Solution to POJ 1045

The problem is on here↗.

Analysis #

It is hard to go with the direct fomular, because there is no build-in way to calculate a differential. However, we can approach it with the definition of differential: $\frac{df(x)}{dx} = \lim_{\Delta x \to +\infty}\frac{f(x+\Delta x)-f(x)}{\Delta x}$. Usually make $\Delta x$ equal to DOUBLE_EPSILON.

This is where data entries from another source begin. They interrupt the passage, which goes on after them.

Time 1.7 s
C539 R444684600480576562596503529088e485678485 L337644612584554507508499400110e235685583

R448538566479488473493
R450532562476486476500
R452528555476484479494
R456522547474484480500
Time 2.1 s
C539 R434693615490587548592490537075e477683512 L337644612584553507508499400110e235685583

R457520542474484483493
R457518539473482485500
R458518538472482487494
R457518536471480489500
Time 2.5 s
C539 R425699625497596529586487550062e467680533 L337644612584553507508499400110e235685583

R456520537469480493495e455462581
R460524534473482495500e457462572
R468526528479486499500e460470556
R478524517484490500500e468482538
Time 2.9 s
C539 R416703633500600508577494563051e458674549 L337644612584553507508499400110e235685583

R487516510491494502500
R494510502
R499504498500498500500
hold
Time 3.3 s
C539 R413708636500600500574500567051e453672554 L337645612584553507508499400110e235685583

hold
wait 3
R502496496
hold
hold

The first thing we should do is to simplification the formulas. From $v_1=V_S\cos{\omega t}$, $v_2=V_R\cos(\omega t + \theta)$, $v_2=iR$, and $i=C\frac{d(v_1-v_2)}{dt}$, we could come out an equation shown below:

$$V_R\cos(\omega t+\theta)=CR(\frac{d v_1}{dt}-\frac{d v_2}{dt})$$

After simplification, it would turn into the equation shown below:

$$V_R\cos(\omega t+\theta)=\omega CR[V_R\sin(\omega t+\theta)-V_S\sin{\omega t}]$$

When $\omega t+\theta=0$, it would show us:

$$V_R=\omega CRV_S\sin\theta$$

When $\omega t=0$, it would show us:

$$V_R\cos\theta=\omega CRV_R\sin\theta$$

which would further lead to $\tan\theta=\frac{1}{\omega CR}$.

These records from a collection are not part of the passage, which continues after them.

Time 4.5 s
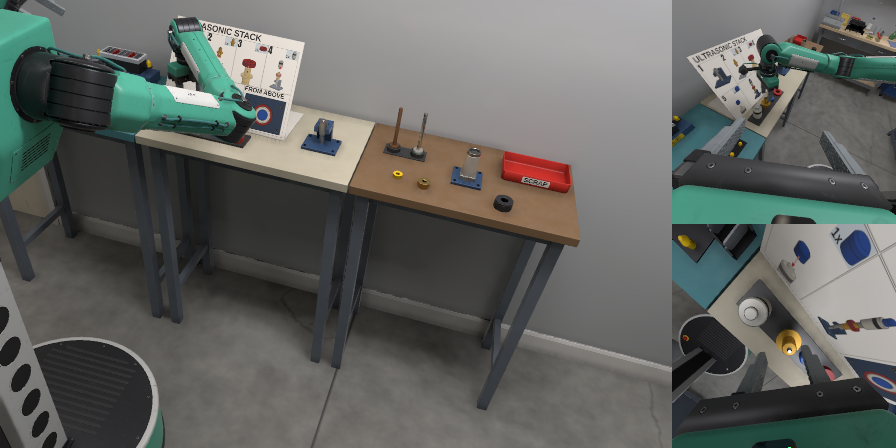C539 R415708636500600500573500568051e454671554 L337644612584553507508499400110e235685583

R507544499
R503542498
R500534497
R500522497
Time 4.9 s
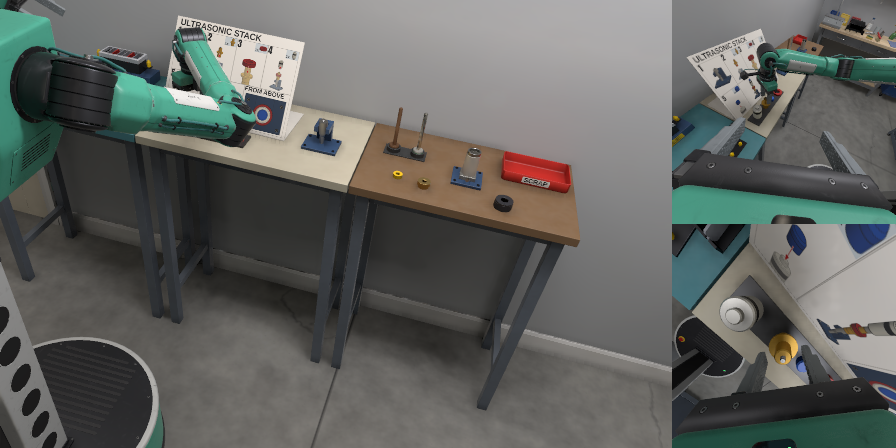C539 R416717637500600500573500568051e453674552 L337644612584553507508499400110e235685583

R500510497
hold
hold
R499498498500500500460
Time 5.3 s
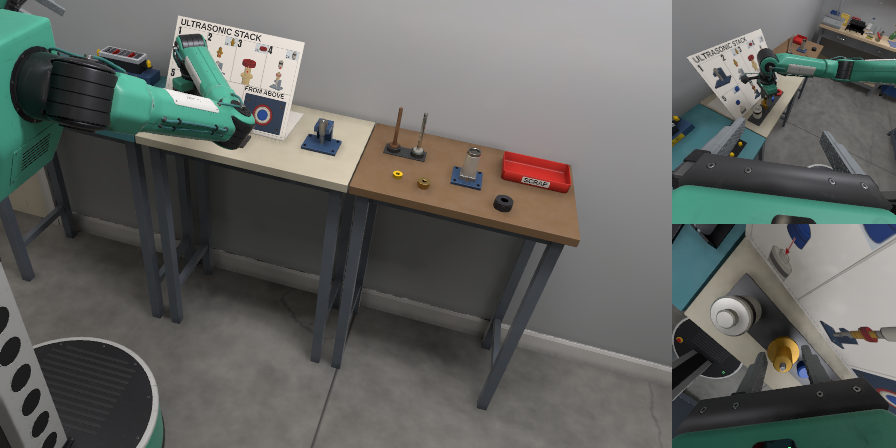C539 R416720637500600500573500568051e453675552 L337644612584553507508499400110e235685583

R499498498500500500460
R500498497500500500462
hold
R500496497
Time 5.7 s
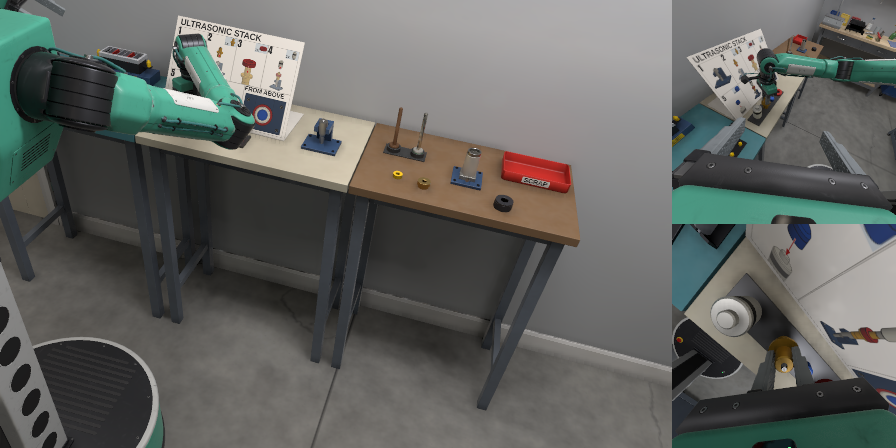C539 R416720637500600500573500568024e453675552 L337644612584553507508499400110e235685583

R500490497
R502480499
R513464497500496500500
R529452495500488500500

As a consequence, we know how to calculate $V_R$.

Easy Solution #

#include <cstdio>
#include <cmath>

int main(void)
{
    double Vs, R, C;
    int n;
    scanf("%lf%lf%lf%d", &Vs, &R, &C, &n);
    while(n--) {
        double omega;
        scanf("%lf", &omega);
        double CRw = C * R * omega;
        double phi = atan(1.0 / CRw);
        printf("%.3lf\n", CRw * Vs * sin(phi));
    }
    return 0;
}

Please pay more attention about “… output should be rounded to three digits after the decimal point.”.